Appellees sought review by the Oklahoma Securities Commission of the Administrator’s order pursuant to 71 O.S.1971, *404 § 409(a) 2 , and a de novo hearing before the Commission was scheduled for April 19, 1979. After appellees requested and were allowed two continuances, the Commission hearing was reset for June 21, 1979. On that day, however, appellees were granted a temporary restraining order by the district court prohibiting further action by the Administrator or Commission in regard to ap-pellees’ activities. At the subsequent show cause hearing the Administrator requested the court to dismiss the action for lack of subject-matter jurisdiction. The court denied this request and entered a permanent injunction against the Administrator and the Oklahoma Securities Commission, prohibiting the use of cease and desist orders without a prior administrative hearing. It also enjoined the Administrator and the Commission “from asserting any authority over, or interfering with,” the appellees’ activities. There remains pending before the trial court appellees’ action seeking a judicial determination that their business activities do not fall within the purview of the Oklahoma Securities Act.

The Administrator and Commission filed with this court an Application to Assume Original Jurisdiction (Case No. 53,928), seeking a Writ of Prohibition to prevent the district court from exercising any further jurisdiction in this matter and to order a remand of this case to the Commission for further proceedings. Subsequently the Commission perfected an appeal from the granting of the permanent injunction (Case No. 53,991) in reference to the issuance of cease and desist orders. These two actions are consolidated here for disposition.

The Commission contends that if the district court’s assumption of jurisdiction was proper, the court abused its discretion in granting injunctive relief. Three arguments are made in support of this position: first, that the district court lacked statutory authority to review the agency’s actions; second, the failure of appellees to exhaust their administrative remedies deprived the court of jurisdiction; and finally, that the equitable prerequisites to injunctive relief were not met. Appellees contend that a district court may properly enjoin the actions of a state agency where those actions are ultra vires, and that the court correctly determined the actions of the Administrator to be beyond the scope of his authority.

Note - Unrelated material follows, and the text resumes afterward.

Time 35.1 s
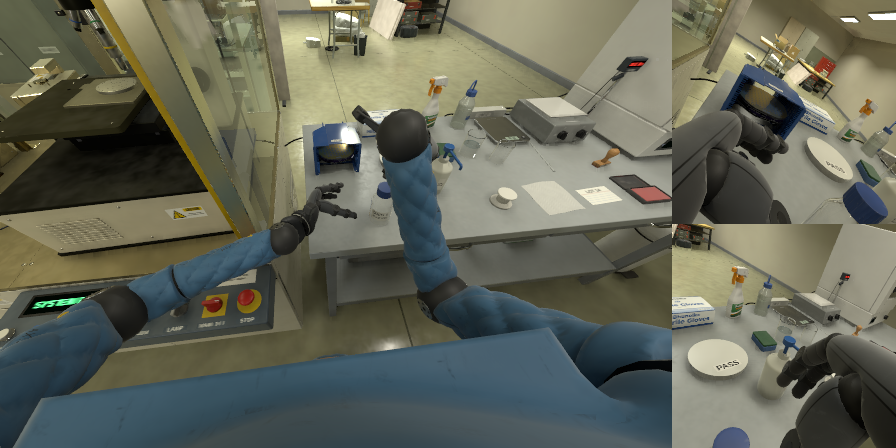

While the Oklahoma Securities Act does not provide for review of an agency action by a district court, 3 the equitable jurisdiction of a district court is not dependent upon specific statutory authorization. State ex rel. Day v. Southwest Mineral Energy, Inc., Okl., 617 P.2d 1334 (1980). However, where a special remedy is provided by statute, the special remedy is exclusive and a party may not resort to a court of equity to enjoin the actions of a public officer unless the officer is acting without authority of law. State ex rel. Boatman v. District Court of Okmulgee County, 122 Okl. 69, 250 P. 1023 (1926).

*405 There is no express authority within the Oklahoma Securities Act for the issuance of cease and desist orders. The Act does, however, expressly provide for the enforcement of its provisions by an action in district court. 4 But the Commission contends that the Administrator’s authority to issue cease and desist orders is derived by implication from 71 O.S.1971, § 410(a), which provides in part that “[T]he Administrator may from time to time make, amend, and rescind such rules, forms, and orders as are necessary to carry out the provisions of this act...” (emphasis added).

We recognize that generally, an officer or agency has, by implication and in addition to the powers expressly given by statute, such powers as are necessary for the due and efficient exercise of the powers expressly granted, or such as may be fairly implied from the statute granting the express powers. Oklahoma Tax Commission v. Fortinberry Co., 201 Okl. 537, 207 P.2d 301 (1949). However, an agency created by statute may only exercise the powers granted by statute and cannot expand those powers by its own authority. Boydston v. State, Okl., 277 P.2d 138 (1954); Adams v. Professional Practices Commission, Okl., 524 P.2d 932 (1974).